Grand Hotel / Anna Karenina

  • This is a past program

Presented by the UCLA Film & Television Archive.

Part of the UCLA Film & Television Archive screening series Then Came Garbo... Learn more at cinema.ucla.edu.

Grand Hotel (1932)

Greta Garbo heads an all-star cast in this sophisticated ensemble drama about the denizens of a luxurious Berlin hotel. Based on Vicki Baum’s stage play and famed — not to mention much-imitated — for its intricate interweaving of multiple characters and storylines, Grand Hotel features Garbo as a depressed ballerina romantically revivified by John Barrymore’s gentleman thief, but the film also notably includes Joan Crawford in a breakthrough role as a gold-digging stenographer, Wallace Beery as an arrogant industrialist and Lionel Barrymore as his beleaguered bookkeeper. A huge critical and popular success, Grand Hotel earned an Academy Award for Best Picture and has since endured as a classic of the early sound era in Hollywood.
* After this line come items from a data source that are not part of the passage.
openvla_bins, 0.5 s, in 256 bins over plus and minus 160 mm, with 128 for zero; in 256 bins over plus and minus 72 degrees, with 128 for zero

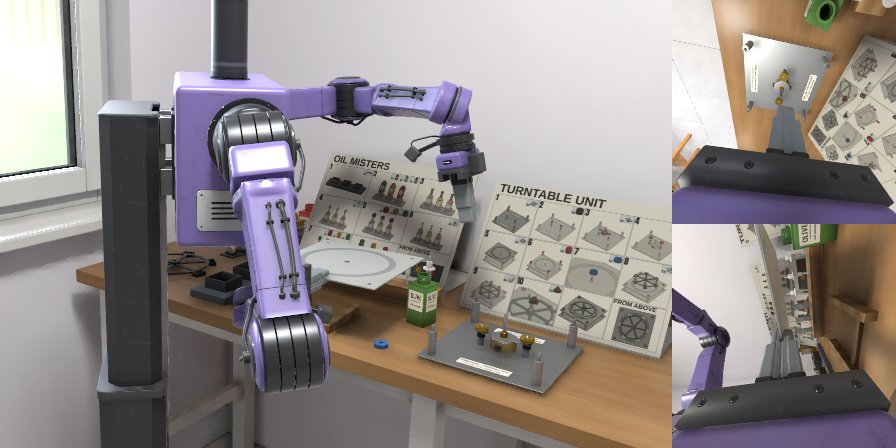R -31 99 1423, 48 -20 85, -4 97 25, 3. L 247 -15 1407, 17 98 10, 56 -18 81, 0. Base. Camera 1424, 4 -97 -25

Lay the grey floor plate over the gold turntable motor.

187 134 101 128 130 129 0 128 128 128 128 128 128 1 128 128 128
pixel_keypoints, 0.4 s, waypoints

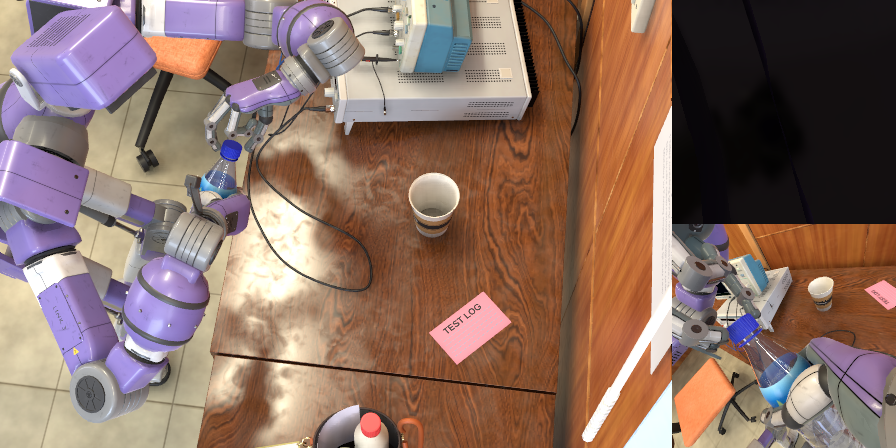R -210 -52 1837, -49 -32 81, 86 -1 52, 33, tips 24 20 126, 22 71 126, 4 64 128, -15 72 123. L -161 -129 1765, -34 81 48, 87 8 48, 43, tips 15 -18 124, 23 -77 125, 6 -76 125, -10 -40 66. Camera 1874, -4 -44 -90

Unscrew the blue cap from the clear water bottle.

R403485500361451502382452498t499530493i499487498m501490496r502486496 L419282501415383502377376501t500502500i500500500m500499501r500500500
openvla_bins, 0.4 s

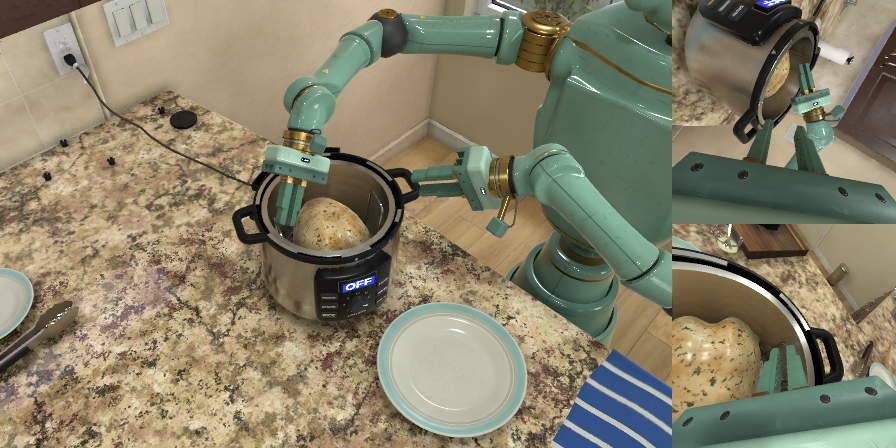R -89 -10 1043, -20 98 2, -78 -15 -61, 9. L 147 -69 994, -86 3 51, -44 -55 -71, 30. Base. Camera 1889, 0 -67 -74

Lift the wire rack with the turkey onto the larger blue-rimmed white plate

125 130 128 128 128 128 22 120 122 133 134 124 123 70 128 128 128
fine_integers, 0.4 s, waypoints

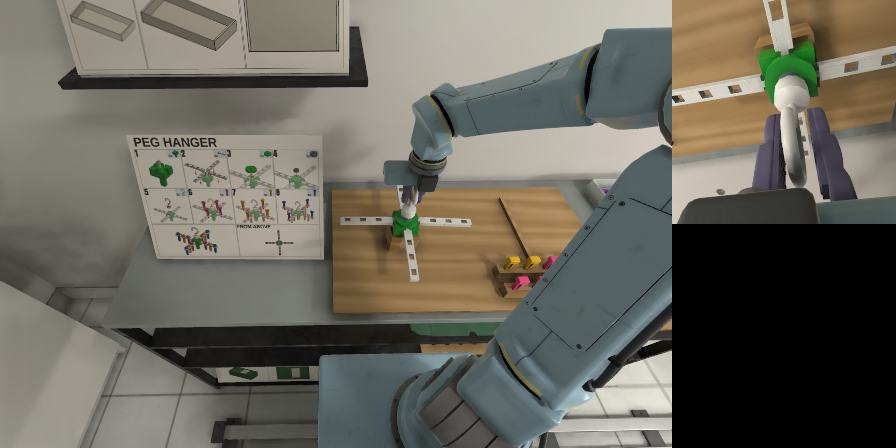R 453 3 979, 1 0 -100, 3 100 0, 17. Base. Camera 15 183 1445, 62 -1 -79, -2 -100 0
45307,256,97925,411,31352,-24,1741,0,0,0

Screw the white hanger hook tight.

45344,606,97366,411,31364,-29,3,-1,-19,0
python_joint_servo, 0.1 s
DCP, b&w, 115 min. Director: Edmund Goulding. Screenwriter: William A. Drake. With: Greta Garbo, John Barrymore, Joan Crawford.

Anna Karenina (1935)

In Anna Karenina, Garbo reprised her role as the tragic heroine she first portrayed in Love (1927), a silent version of Tolstoy’s classic 19th-century Russian novel. The streamlined story, supplemented by meticulous period costumes and decor, traces Anna’s loveless marriage to the hypocritical Karenin (Basil Rathbone) and her ultimately ruinous affair with the charismatic Count Vronsky (Fredric March). Capably directed by Garbo stalwart Clarence Brown, the film was a popular hit and something of a mini-comeback for its elusive star: “Greta Garbo, after several years of miscasting, is back at last in her own particular province of glamour and heartbreak, of tragic lovely ladies and handsome ruthless men” (New York Sun).

35mm, b&w, 95 min. Director: Clarence Brown. Screenwriters: Clemence Dane, Salka Viertel. With: Greta Garbo, Fredric March, Basil Rathbone, Freddie Bartholomew. From the collection of the George Eastman Museum.